Remus was relieved when the others let the subject of the Hogsmeade "haunting" drop, though he did not miss the furtive look and Potter and Black exchanged. As long as they don't snoop around during the full moon, it'll be all right, he told himself. It didn't sounds like the gossip the Prewett twins had overheard had connected the sounds coming from the house with the lunar cycle.

He was so lost in thought that Black had to wave a hand in front of his eyes to get his attention. "Anyone home?"

"Sorry. What was the question?"

Hagrid flashed him an enormous, kindly smile. "You stayin' for Christmas?"

"Can't," he told the gamekeeper. "Mum wants me home, and my sister'll go spare if I don't." He wanted to go, too, and not just because there would be another full moon during the holidays. Homesickness was a constant, nagging ache in his chest. But that wasn't the sort of thing one said in front of one's roommates, if one did not wish to be mocked for a big girl's blouse.

"Ah, well, it's nice ter have family," said Hagrid.

"Well, I'm not going home," Black declared loudly. "I've barely heard from them since I got here. I know when I'm not wanted."

Remus tried to imagine what it would be like not to be wanted at home. He tried to picture not hugging his mother and his father and Natalie the moment he saw them at Kings Cross station, not helping his parents with Christmas dinner, or having his hair ruffled by his father in passing, or reading bits of books back and forth out loud with his sister. It made him feel a bit hollow inside. For all Black seemed to have it all in terms of material possessions, he was lacking rather notably in the things that, in Remus's opinion, mattered most, and Remus found himself feeling a little sorry for him.

"Figured you weren't, mate," said Potter, "so I'm staying, too. Someone's got to keep you out of trouble."

Black blinked. "You're staying for me?"

Potter shrugged, grinning. "Mum and Dad wanted me home, but I told them I was needed here."

An answering grin spread across Black's face, and he punched Potter in the shoulder. "You're more likely to get me into trouble than out of it."

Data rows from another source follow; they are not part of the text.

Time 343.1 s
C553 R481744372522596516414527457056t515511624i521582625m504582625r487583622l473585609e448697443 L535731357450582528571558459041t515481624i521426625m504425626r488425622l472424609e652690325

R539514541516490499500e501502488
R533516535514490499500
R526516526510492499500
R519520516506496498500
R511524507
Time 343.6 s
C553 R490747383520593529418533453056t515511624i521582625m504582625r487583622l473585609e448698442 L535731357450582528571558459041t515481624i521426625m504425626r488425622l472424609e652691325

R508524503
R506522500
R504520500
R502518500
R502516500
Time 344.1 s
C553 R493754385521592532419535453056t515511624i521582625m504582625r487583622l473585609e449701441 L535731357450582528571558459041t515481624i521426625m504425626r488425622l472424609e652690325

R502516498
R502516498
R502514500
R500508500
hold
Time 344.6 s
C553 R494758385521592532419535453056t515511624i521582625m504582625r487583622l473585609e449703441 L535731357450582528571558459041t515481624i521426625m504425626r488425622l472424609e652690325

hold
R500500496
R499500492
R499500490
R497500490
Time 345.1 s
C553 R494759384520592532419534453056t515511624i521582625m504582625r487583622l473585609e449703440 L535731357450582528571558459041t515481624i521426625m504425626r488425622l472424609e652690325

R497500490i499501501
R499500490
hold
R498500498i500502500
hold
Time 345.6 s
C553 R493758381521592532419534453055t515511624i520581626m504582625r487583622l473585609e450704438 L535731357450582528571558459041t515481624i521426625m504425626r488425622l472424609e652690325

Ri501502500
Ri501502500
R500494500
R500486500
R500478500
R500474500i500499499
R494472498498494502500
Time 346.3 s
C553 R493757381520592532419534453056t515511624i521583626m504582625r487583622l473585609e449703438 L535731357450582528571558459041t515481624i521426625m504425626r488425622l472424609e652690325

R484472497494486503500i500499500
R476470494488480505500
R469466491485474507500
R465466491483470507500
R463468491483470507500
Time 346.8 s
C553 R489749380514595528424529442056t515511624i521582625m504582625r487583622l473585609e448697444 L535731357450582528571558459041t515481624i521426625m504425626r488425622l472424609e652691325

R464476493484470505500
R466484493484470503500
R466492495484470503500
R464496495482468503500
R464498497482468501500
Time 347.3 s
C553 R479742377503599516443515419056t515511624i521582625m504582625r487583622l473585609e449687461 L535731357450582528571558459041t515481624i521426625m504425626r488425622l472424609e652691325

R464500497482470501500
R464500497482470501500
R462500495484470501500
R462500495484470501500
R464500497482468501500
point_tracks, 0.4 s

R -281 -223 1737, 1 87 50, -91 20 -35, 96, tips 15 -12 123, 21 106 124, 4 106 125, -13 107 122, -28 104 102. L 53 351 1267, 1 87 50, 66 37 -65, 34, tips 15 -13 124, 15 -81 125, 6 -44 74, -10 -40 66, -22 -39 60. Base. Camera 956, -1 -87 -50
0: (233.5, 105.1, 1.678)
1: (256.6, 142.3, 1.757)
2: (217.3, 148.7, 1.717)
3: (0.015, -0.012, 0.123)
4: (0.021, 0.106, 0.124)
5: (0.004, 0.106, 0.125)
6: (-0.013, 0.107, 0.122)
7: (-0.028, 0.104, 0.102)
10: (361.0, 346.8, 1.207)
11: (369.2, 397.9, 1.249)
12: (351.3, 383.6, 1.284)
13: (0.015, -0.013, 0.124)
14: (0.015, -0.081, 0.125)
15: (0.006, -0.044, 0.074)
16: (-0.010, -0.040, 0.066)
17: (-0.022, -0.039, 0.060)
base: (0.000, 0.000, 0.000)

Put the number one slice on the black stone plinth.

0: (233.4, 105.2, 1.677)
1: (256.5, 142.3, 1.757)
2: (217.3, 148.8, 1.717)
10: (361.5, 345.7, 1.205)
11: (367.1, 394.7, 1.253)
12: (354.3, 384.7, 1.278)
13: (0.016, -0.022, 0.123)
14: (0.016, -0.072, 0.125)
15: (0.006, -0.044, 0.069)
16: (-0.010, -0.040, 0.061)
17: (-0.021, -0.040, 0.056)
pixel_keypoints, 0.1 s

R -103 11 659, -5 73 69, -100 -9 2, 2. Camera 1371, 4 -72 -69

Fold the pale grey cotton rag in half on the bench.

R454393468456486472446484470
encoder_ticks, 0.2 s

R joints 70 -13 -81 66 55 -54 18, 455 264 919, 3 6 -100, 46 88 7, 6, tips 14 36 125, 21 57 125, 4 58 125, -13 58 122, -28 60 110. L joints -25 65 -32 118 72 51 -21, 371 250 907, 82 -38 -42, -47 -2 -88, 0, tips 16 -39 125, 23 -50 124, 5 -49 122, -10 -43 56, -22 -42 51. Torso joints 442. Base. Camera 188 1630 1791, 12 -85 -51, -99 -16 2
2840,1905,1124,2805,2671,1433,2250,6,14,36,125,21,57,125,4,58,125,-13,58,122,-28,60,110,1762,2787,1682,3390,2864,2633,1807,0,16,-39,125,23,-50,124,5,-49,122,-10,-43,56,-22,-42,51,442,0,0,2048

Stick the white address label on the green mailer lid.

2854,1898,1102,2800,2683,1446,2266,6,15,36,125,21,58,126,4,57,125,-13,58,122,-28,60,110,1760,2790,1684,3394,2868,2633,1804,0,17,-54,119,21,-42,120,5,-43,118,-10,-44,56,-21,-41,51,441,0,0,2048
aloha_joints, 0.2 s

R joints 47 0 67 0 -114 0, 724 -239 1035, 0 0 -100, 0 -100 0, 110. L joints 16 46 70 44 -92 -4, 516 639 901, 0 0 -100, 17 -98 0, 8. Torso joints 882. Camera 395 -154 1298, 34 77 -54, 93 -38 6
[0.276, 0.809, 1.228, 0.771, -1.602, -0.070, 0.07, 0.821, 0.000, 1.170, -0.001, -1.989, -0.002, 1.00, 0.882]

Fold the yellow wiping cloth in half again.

"I'm staying, too," Pettigrew said abruptly.

"Come off it, Pete," scoffed Black. "Your mum'll never let you."

"I owled her," Pettigrew insisted. "She can't make me go home."

Remus thought it was a little bit sweet and a little bit pathetic, Pettigrew standing up to his mother like that just to impress Potter and Black, but the announcement seemed to go over well with the other boys.

"The castle will be our oyster," Potter proclaimed, hooking his elbows around Black and Pettigrew's necks. "We'll be adventurers -- explorers. We'll know every nook and cranny by January."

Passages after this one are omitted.